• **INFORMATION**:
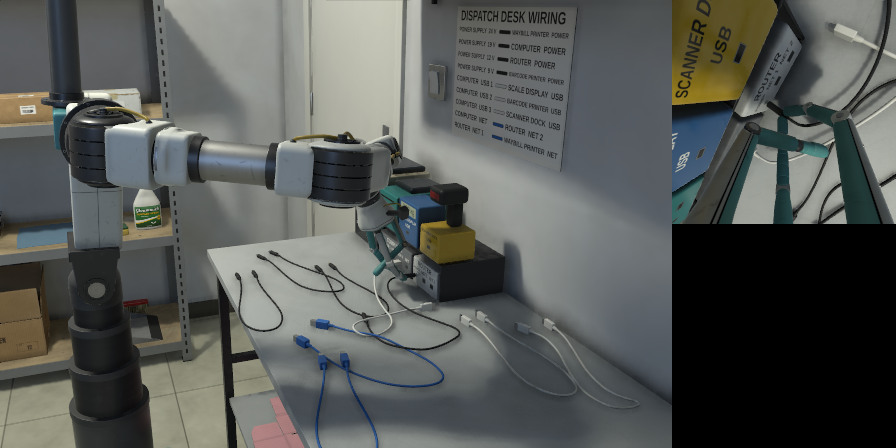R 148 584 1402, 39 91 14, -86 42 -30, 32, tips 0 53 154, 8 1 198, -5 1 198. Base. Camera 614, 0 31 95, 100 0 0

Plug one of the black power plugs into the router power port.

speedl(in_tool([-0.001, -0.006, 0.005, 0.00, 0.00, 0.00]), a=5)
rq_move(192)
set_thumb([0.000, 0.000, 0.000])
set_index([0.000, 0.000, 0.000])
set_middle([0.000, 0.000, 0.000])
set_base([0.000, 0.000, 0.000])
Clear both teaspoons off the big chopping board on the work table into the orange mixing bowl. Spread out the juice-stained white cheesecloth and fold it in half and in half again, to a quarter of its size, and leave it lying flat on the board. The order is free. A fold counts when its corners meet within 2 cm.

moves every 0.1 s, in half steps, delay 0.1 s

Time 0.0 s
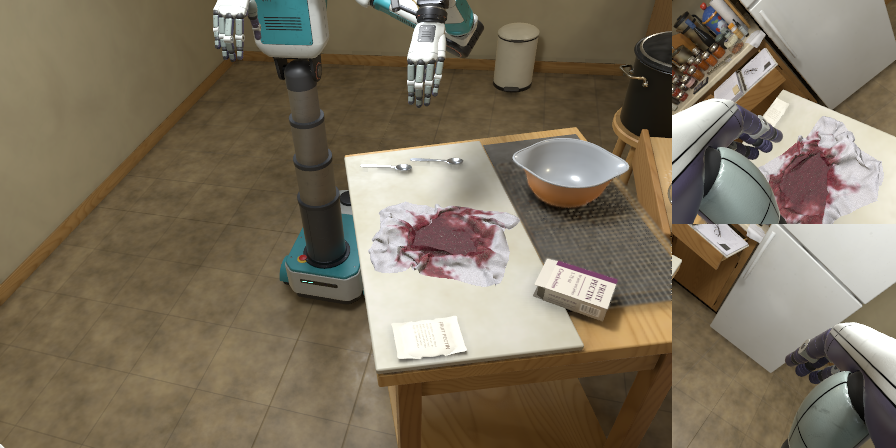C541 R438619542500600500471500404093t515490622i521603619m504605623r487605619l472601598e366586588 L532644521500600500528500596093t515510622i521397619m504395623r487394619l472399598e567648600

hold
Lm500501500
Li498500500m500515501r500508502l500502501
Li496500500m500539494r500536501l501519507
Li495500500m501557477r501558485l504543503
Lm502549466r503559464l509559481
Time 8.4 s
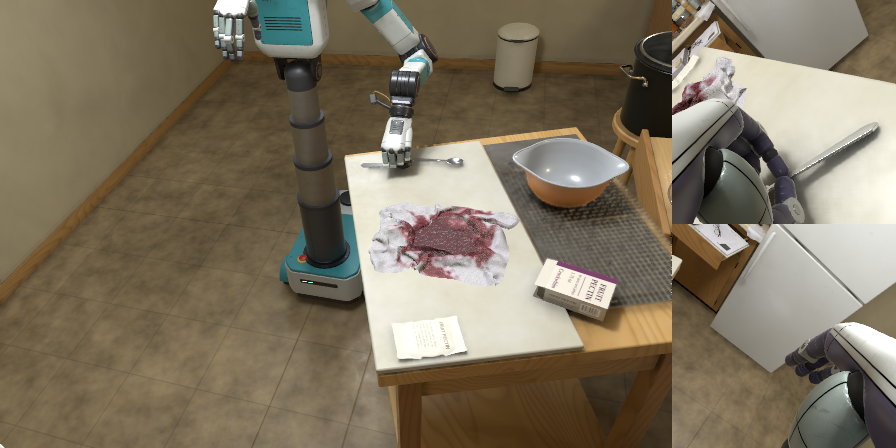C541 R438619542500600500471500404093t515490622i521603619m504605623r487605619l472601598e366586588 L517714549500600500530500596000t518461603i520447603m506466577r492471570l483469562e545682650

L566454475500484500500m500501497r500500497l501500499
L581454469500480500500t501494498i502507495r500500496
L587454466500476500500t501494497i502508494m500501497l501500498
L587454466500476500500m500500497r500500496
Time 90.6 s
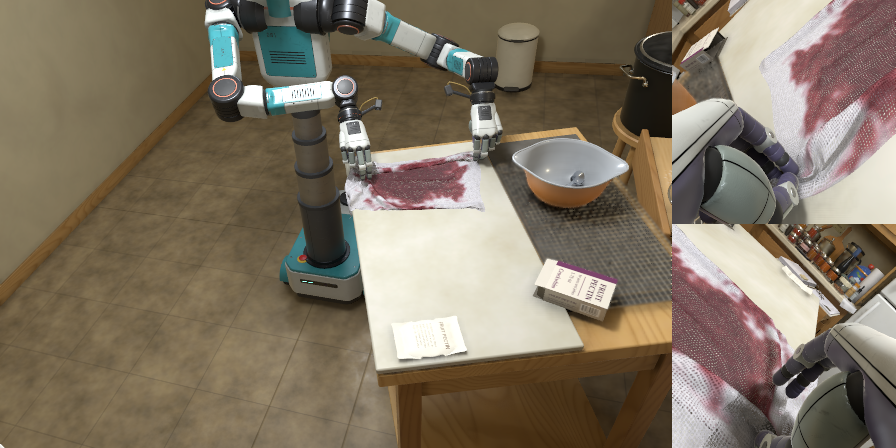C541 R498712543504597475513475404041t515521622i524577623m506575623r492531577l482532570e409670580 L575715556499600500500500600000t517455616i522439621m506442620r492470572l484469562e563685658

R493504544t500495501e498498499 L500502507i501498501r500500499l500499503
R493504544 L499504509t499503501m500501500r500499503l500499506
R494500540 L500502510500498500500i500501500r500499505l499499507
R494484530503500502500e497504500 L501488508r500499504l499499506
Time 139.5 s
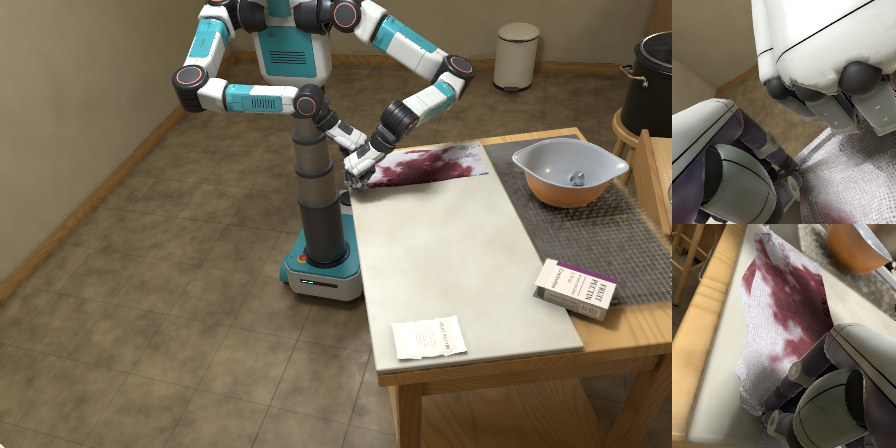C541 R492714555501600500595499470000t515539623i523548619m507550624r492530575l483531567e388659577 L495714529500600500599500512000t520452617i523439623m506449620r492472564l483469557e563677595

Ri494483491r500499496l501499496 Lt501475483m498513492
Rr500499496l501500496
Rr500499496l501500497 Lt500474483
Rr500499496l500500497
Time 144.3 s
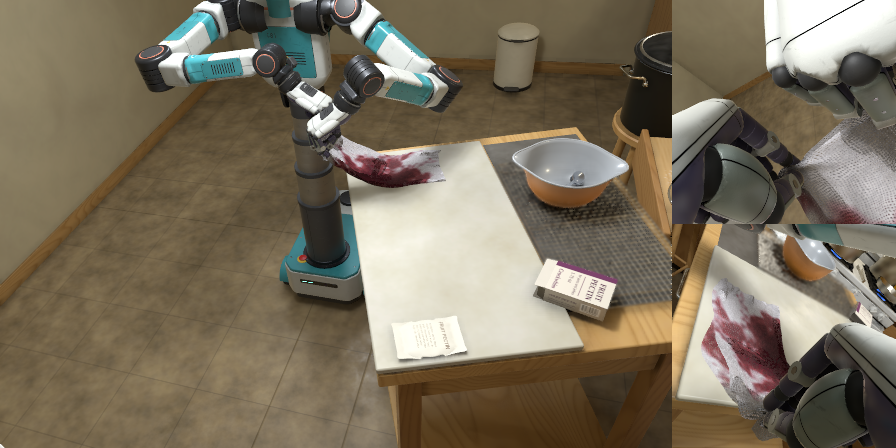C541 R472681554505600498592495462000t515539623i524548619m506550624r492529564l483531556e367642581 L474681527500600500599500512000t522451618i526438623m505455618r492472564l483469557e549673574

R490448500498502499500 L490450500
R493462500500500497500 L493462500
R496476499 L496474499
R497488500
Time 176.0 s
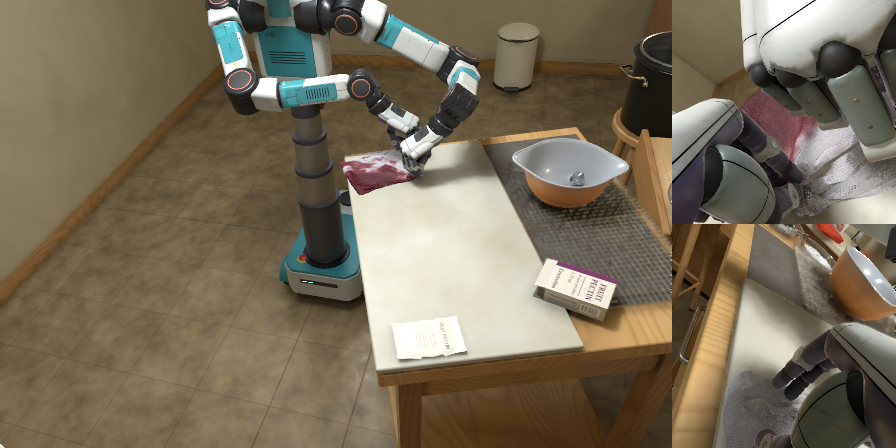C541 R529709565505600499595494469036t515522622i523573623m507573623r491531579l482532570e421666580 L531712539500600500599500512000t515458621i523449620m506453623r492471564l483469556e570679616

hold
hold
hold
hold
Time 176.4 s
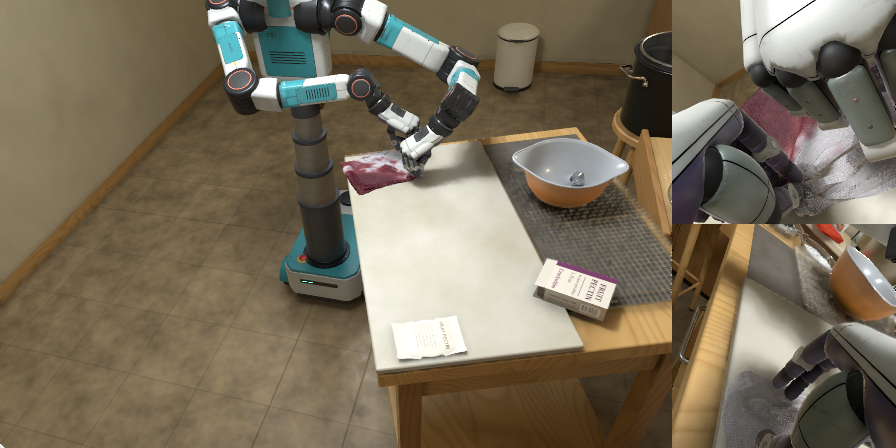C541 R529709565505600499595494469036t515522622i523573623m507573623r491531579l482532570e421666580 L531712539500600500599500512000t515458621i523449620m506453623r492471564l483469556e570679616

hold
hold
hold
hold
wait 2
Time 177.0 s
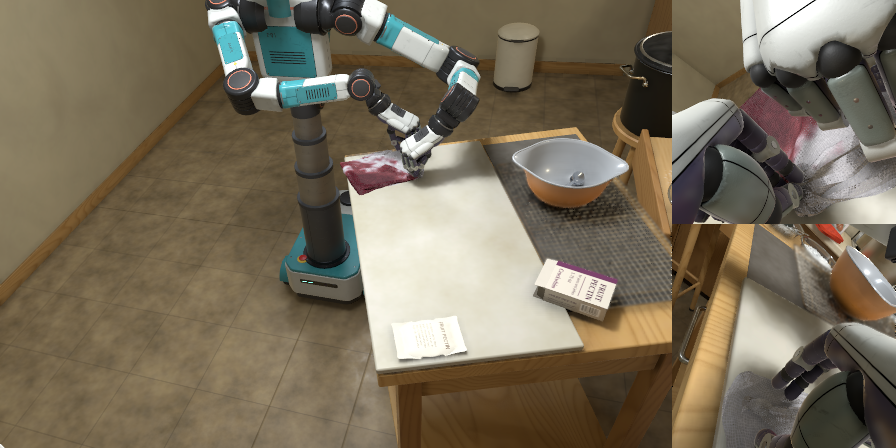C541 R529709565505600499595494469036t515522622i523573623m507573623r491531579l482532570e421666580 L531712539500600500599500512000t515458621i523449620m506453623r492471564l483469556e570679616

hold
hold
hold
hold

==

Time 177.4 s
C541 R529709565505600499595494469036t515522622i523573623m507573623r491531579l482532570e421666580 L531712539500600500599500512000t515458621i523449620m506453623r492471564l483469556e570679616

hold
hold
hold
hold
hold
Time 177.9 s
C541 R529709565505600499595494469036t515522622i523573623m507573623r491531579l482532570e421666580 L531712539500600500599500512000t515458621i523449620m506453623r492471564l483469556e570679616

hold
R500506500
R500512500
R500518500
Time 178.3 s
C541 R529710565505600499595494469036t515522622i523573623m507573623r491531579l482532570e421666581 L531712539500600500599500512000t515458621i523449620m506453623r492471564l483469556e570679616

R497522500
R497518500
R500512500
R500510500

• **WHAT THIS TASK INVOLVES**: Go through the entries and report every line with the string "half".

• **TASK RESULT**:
Clear both teaspoons off the big chopping board on the work table into the orange mixing bowl. Spread out the juice-stained white cheesecloth and fold it in half and in half again, to a quarter of its size, and leave it lying flat on the board. The order is free. A fold counts when its corners meet within 2 cm.
moves every 0.1 s, in half steps, delay 0.1 s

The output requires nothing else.